DJI Assertion On Additional Deceptive Claims About App Safety – Drones Information


Today’s Synacktiv digital security firm’s report on DJI software contains more inaccuracies and misleading statements about how our products work after similar reports were released last week. We want to make it clear that DJI products protect user data. that DJI, like most software companies, constantly updates products when real and perceived vulnerabilities emerge; and that there is no evidence that any of the hypothetical vulnerabilities reported by Synacktiv have ever been exploited. In this post, we’ll look at Synacktiv’s new report.

False statement by Synacktiv regarding the Weibo SDK

The DJI Pilot app for Android, which is available on both the DJI website and the Google Play Store, does not include a software development kit (SDK) for connecting to Weibo. This statement by Synacktiv is wrong. In fact, no versions of the DJI Pilot app have a feature that allows users to share data with Weibo.
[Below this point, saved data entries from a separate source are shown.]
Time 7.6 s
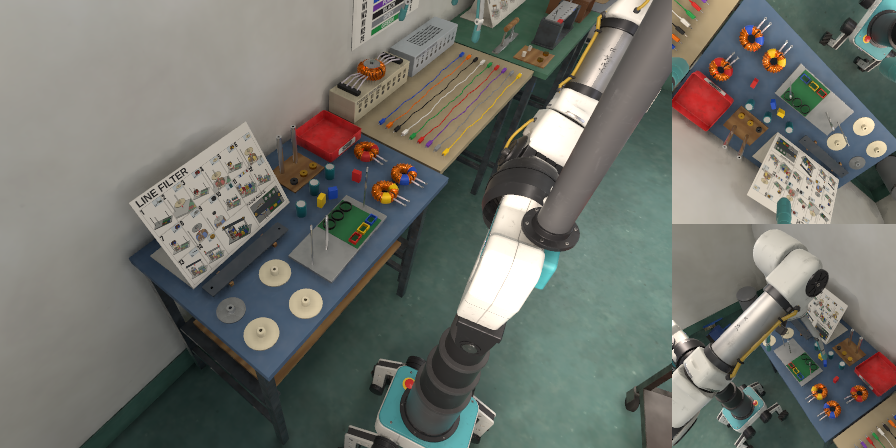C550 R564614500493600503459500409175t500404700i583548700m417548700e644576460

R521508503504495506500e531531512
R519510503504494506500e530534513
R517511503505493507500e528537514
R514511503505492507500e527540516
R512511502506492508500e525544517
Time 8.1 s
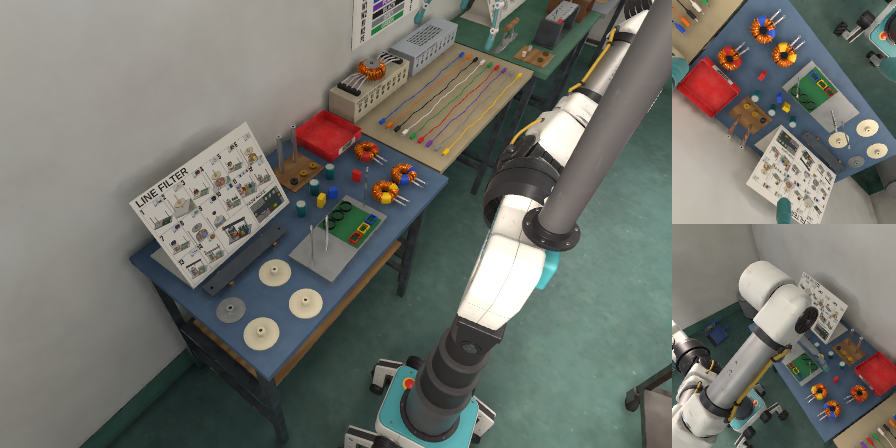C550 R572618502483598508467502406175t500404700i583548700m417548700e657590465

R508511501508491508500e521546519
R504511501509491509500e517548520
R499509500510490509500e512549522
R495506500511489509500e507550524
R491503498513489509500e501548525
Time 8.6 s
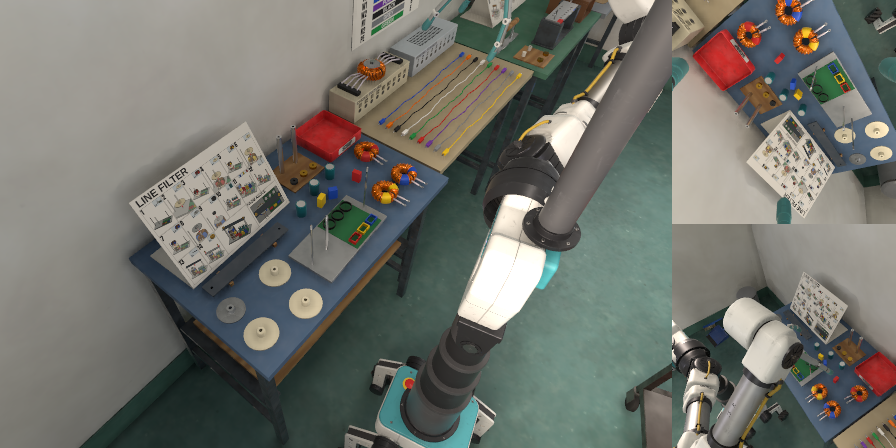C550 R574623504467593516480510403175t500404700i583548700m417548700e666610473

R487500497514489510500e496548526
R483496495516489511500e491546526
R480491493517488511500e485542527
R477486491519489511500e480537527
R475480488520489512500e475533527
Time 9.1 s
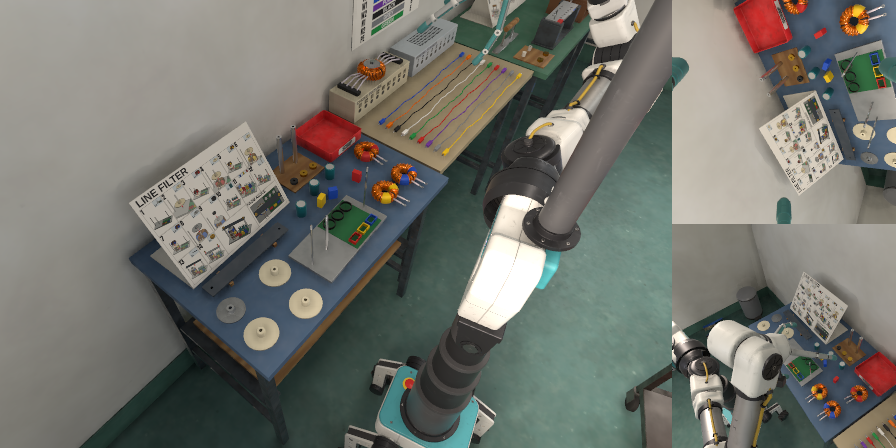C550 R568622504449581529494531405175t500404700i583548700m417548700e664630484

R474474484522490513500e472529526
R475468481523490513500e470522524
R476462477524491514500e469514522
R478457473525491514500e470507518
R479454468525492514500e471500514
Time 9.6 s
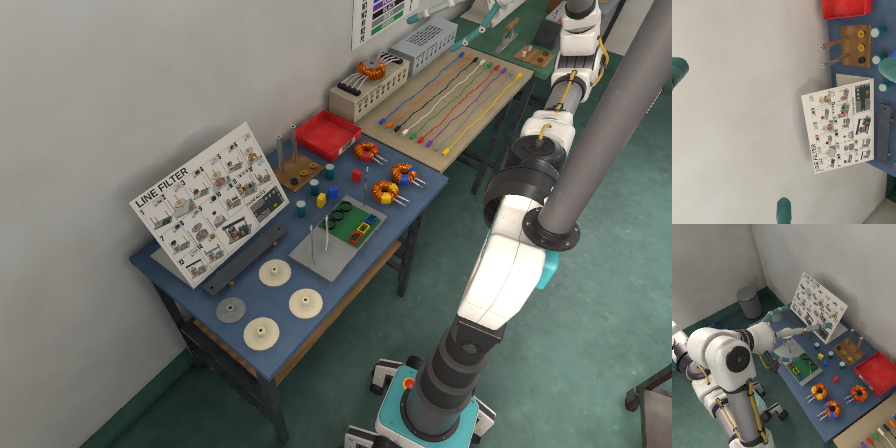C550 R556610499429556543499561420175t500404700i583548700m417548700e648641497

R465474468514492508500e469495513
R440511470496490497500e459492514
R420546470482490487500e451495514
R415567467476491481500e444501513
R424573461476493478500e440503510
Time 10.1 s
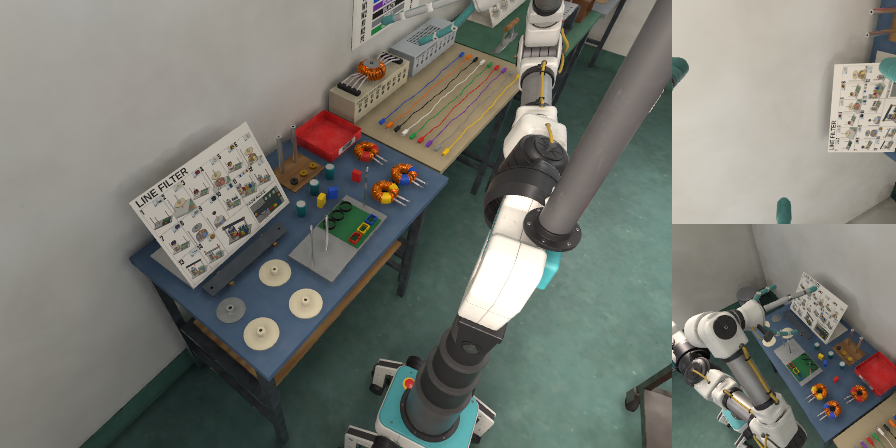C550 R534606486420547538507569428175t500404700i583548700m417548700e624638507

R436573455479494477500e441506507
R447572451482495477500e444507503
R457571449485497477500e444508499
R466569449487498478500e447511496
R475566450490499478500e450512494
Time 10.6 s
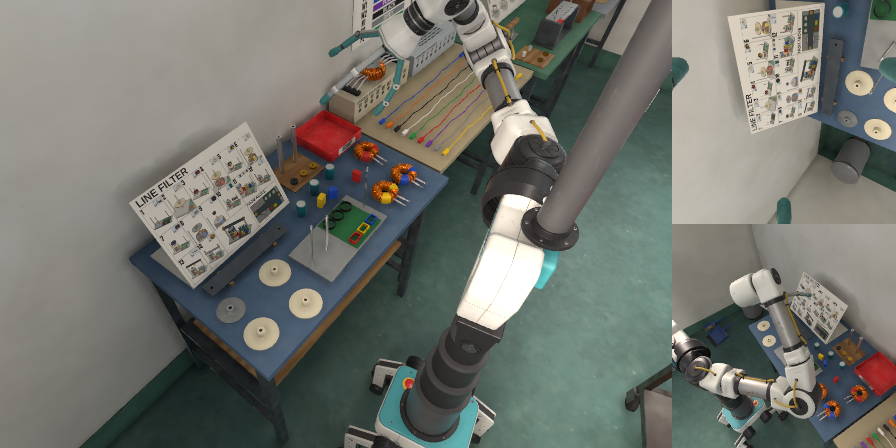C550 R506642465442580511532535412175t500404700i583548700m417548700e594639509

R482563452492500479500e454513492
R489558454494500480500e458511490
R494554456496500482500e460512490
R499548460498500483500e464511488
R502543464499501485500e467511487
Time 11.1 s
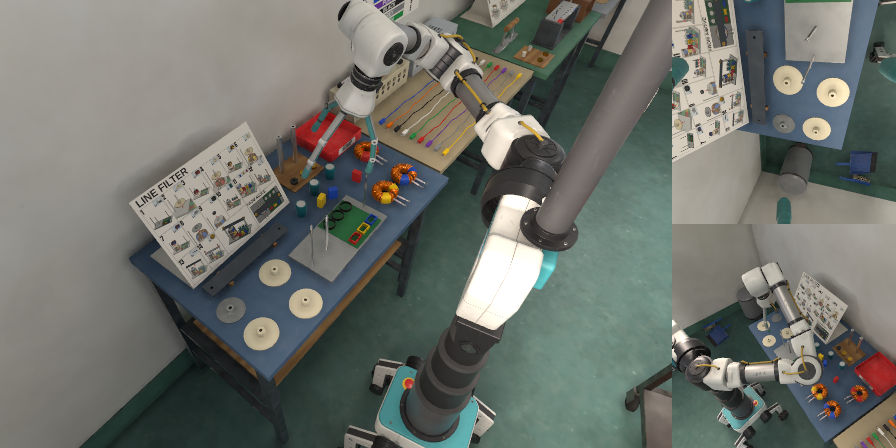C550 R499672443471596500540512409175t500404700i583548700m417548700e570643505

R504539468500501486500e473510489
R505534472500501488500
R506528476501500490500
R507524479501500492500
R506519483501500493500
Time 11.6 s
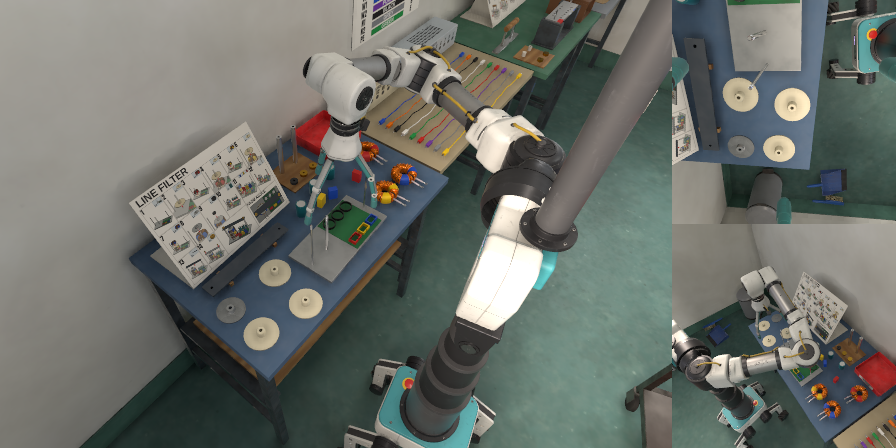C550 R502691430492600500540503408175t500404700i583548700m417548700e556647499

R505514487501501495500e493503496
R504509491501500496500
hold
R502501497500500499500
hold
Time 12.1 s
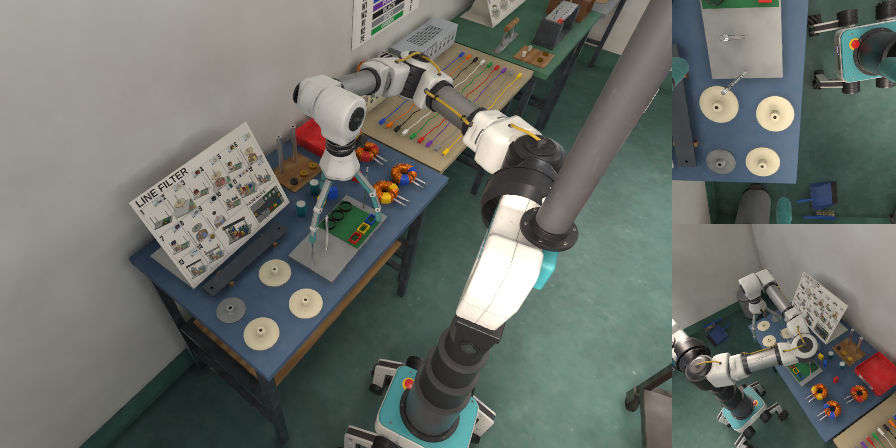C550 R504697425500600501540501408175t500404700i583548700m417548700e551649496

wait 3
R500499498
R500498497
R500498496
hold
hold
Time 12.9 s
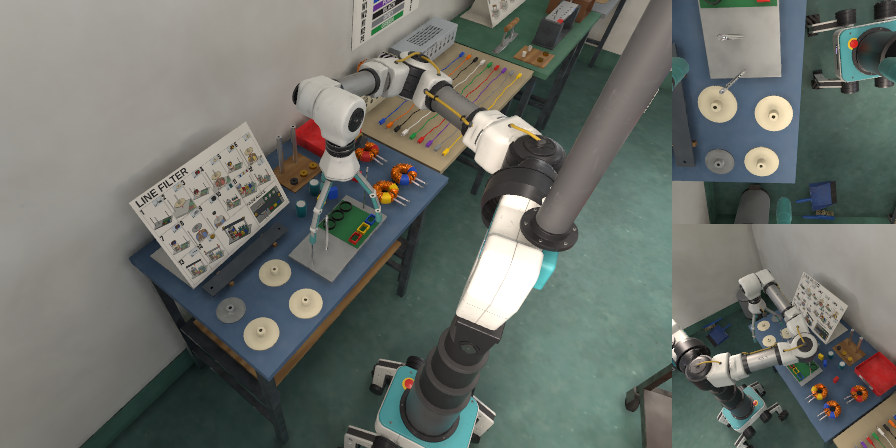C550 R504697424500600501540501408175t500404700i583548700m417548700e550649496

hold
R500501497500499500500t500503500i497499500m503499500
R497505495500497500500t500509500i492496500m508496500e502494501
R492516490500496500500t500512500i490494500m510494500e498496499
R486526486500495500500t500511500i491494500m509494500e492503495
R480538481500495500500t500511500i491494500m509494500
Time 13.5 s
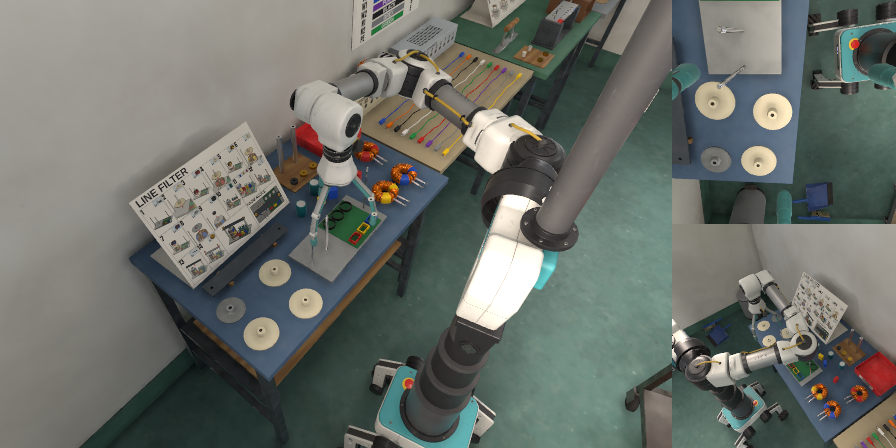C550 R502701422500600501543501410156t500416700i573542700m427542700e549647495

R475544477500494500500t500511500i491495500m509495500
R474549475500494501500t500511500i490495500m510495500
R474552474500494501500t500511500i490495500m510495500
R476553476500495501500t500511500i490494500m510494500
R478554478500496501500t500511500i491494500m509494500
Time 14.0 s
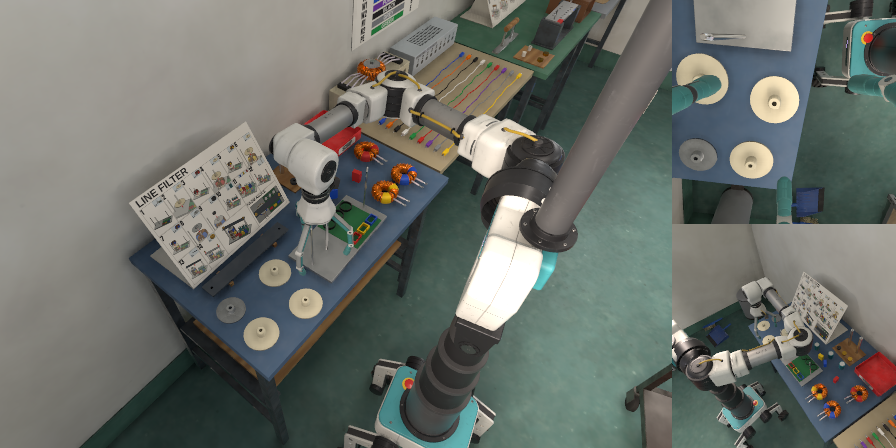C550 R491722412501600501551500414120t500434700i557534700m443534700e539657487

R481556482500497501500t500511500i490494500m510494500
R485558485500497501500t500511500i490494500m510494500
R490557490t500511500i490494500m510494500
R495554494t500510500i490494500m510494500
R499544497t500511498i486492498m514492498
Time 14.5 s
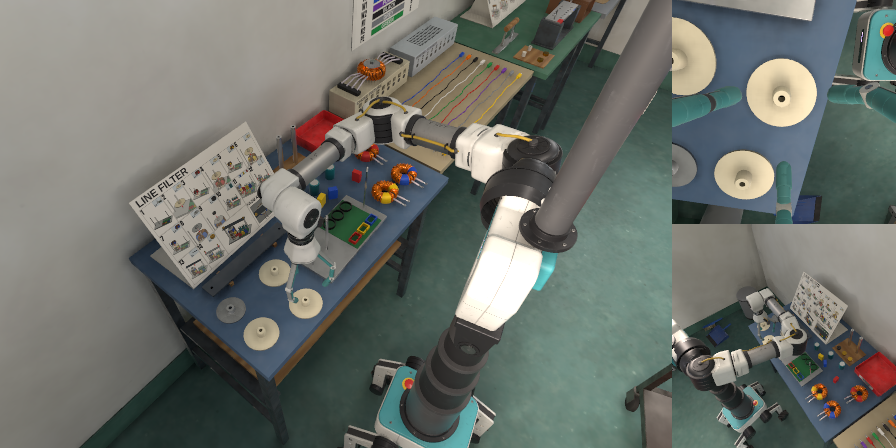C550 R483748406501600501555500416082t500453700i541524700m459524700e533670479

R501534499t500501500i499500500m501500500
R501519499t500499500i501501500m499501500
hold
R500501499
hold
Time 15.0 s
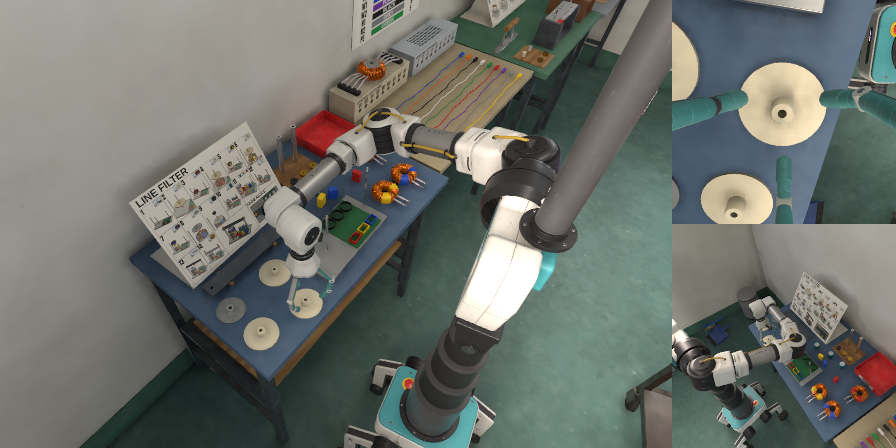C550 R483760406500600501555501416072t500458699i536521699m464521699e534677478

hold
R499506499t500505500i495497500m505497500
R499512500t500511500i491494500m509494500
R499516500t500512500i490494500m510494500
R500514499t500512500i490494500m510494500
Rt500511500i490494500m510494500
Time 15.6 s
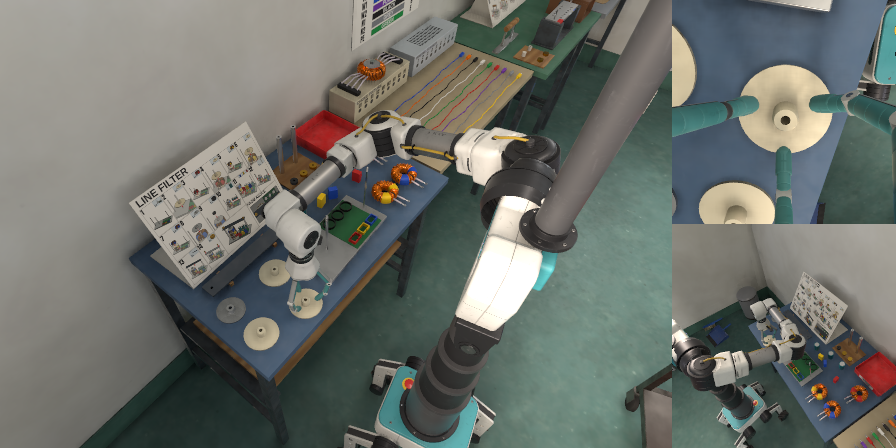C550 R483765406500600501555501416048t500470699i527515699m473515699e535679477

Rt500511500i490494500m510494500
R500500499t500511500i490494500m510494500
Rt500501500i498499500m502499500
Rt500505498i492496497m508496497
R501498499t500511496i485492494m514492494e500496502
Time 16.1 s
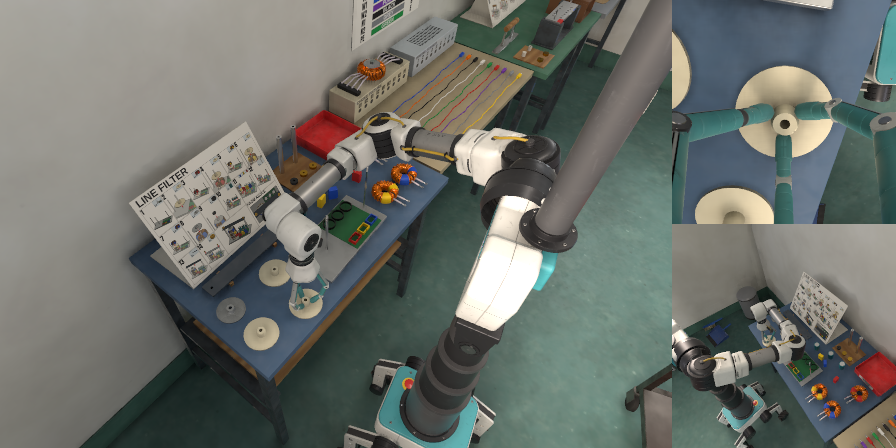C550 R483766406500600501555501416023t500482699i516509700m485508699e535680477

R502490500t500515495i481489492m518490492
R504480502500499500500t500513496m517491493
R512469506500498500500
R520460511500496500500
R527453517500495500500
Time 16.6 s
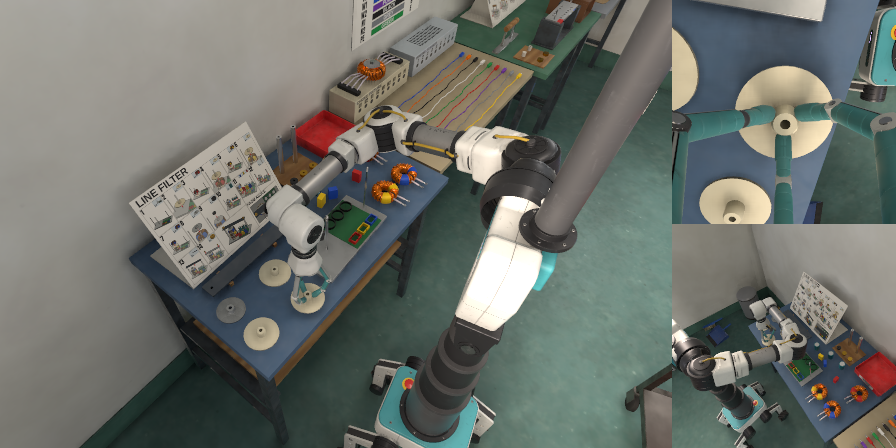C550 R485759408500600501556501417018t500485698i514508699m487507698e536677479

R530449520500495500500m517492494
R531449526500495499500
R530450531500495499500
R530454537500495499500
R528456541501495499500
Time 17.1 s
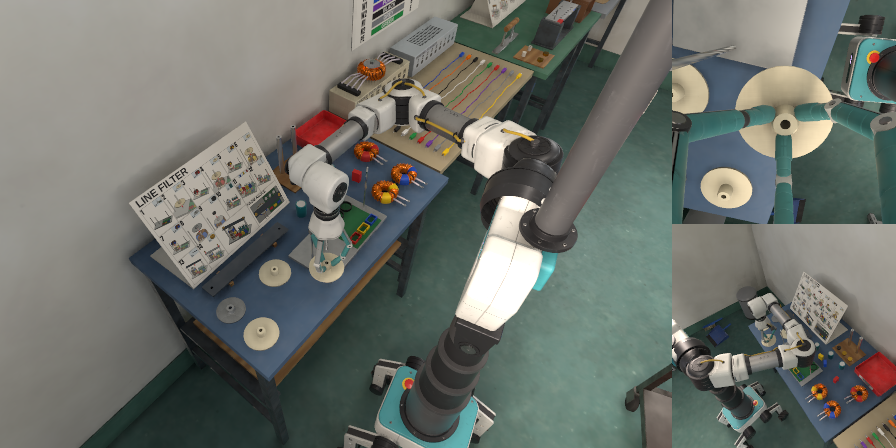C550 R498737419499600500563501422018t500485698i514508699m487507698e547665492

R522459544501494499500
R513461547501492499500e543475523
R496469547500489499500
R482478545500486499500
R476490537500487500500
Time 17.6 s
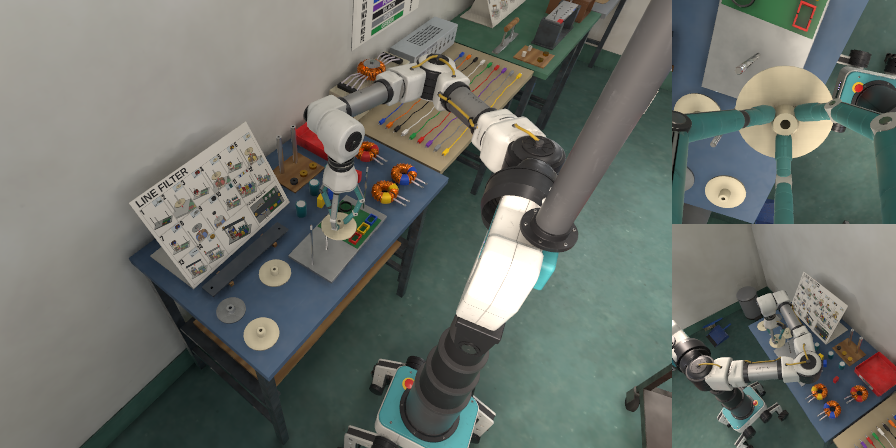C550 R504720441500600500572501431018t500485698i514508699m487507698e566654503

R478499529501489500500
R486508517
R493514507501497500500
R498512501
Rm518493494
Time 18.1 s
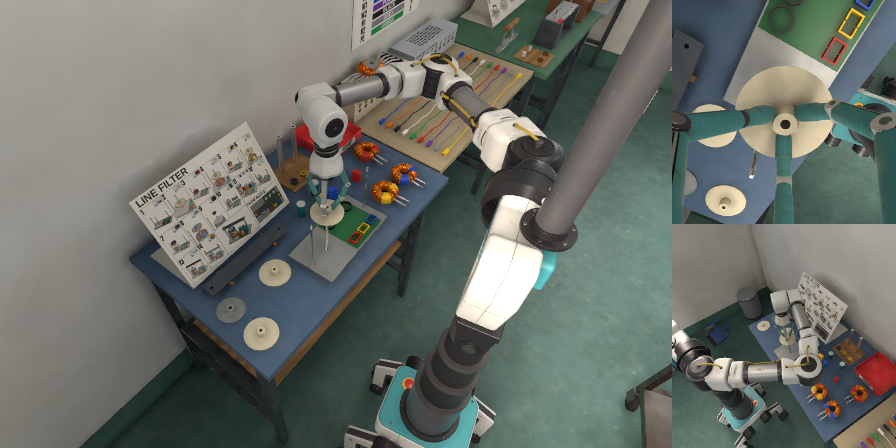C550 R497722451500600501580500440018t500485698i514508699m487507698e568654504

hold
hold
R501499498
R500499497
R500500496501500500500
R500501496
Synacktiv’s misleading claims regarding automatic updating of DJI pilots

The DJI Pilot app for Android available in the Google Play Store only updates the official versions downloaded from the Google Play Store. The user is prompted to update in a pop-up window, and the app is only updated if the user agrees. For customers who operate our products in countries where the Google Play Store is not available, the app and app updates are available on our website. The headline, summary, and first half of the Synacktiv report are deliberately misleading as they fail to notice that this mechanism is limited to the website version of the DJI Pilot app and does not affect anyone using the DJI Pilot app through Google Play gets business.

Synacktiv’s incomplete understanding of DJI’s geofencing system

The DJI Pilot app includes a feature called Local Data Mode, which allows the user to disconnect from the internet once the setting is activated in the app. In addition to improving data security, this feature blocks the drone’s ability to update flight security restrictions and blocks the user’s ability to “unlock” some geofenced areas. However, Synacktiv seems to misunderstand the function of DJI’s geofencing security system and the many other methods available for unlocking for customers. For example, government agencies can participate in our Qualified Business Program, which unlocks the entire region they request without having to connect to the Internet after initial activation. In addition, our Government Edition drones have no geofencing at all. DJI users know these restrictions and plan in advance when and how they can lift geofencing flight restrictions if necessary.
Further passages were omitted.